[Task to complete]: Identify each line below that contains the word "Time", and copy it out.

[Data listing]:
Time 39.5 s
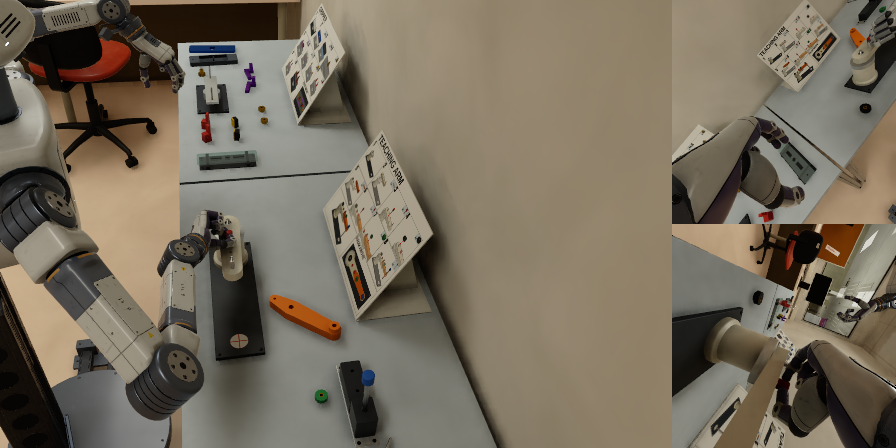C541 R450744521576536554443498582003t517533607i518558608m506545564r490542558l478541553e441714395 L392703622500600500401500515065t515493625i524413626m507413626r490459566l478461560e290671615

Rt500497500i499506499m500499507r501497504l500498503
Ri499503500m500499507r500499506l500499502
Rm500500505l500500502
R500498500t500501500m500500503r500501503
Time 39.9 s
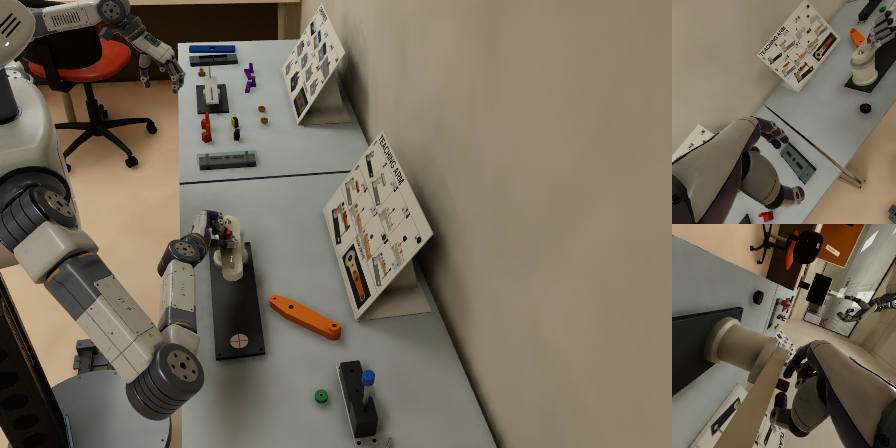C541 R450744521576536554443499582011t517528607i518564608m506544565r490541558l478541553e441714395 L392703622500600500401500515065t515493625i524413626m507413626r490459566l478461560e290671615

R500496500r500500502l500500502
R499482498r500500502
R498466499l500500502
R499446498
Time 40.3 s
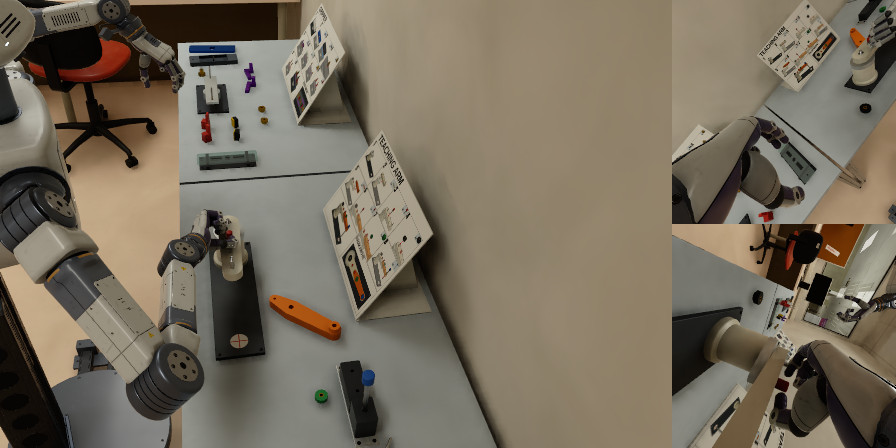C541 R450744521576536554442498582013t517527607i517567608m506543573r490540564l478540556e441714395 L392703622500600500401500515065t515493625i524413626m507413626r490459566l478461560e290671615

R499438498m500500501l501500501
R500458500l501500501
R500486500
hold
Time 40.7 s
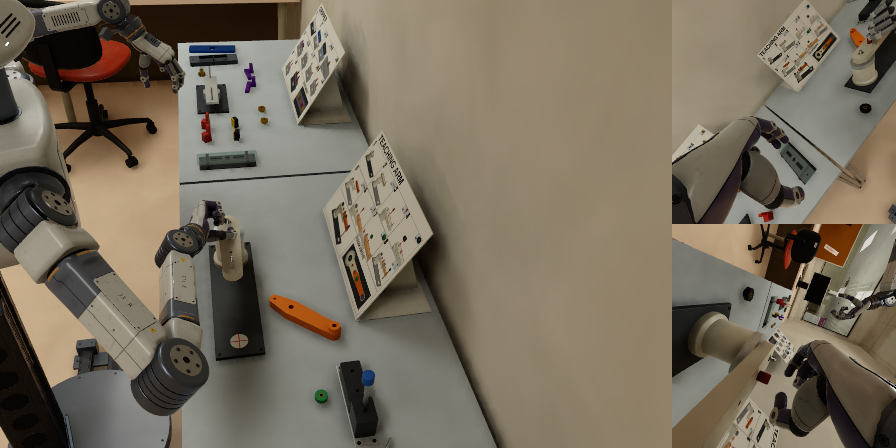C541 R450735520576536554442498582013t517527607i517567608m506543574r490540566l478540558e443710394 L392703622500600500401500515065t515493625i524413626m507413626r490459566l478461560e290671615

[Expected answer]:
Time 39.5 s
Time 39.9 s
Time 40.3 s
Time 40.7 s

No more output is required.